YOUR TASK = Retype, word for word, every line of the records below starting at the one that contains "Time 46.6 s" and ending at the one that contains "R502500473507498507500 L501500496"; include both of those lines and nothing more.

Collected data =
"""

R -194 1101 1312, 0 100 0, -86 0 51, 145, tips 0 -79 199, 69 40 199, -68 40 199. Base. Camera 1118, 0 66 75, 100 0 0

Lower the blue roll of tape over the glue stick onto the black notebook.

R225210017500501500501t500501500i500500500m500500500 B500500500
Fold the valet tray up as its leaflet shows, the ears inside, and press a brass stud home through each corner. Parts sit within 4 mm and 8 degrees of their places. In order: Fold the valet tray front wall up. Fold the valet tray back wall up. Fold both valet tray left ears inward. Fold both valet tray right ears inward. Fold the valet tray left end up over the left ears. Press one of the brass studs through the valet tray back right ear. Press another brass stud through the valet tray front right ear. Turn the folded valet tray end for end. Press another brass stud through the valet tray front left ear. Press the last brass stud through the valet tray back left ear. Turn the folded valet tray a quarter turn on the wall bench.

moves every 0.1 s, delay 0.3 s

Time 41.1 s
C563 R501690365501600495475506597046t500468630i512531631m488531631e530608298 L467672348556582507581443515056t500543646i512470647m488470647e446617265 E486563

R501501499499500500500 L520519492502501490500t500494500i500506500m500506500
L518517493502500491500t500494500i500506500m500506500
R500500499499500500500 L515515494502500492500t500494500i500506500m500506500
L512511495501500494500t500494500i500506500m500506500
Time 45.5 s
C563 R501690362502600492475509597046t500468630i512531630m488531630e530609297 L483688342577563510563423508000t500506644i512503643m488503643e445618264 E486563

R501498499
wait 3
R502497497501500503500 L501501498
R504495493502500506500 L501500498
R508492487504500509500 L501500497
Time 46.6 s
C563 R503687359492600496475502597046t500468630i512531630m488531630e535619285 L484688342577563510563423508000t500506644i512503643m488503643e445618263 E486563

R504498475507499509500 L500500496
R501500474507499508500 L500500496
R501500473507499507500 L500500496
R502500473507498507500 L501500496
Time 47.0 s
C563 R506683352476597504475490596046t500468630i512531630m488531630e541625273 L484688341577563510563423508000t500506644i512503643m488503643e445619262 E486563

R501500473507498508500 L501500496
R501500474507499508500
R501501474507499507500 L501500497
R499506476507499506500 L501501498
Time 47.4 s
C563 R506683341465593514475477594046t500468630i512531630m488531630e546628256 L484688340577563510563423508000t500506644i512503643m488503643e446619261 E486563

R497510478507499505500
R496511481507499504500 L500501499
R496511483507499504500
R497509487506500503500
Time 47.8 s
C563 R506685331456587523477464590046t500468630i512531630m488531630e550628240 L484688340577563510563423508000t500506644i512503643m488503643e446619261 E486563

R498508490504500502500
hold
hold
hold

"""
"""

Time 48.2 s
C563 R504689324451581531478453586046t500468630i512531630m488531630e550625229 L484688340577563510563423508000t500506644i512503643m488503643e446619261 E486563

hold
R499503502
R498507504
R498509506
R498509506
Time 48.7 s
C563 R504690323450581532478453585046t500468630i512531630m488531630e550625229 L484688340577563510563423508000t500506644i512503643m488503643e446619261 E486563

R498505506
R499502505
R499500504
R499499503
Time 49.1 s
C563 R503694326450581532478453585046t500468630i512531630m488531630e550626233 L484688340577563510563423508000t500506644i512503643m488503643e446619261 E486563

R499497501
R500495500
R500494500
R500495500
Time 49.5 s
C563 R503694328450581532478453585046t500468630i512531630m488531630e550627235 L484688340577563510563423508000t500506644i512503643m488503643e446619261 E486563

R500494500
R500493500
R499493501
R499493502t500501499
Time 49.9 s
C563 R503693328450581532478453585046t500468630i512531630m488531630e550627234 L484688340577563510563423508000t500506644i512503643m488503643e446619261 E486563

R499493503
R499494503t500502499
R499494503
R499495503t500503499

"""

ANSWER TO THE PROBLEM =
Time 46.6 s
C563 R503687359492600496475502597046t500468630i512531630m488531630e535619285 L484688342577563510563423508000t500506644i512503643m488503643e445618263 E486563

R504498475507499509500 L500500496
R501500474507499508500 L500500496
R501500473507499507500 L500500496
R502500473507498507500 L501500496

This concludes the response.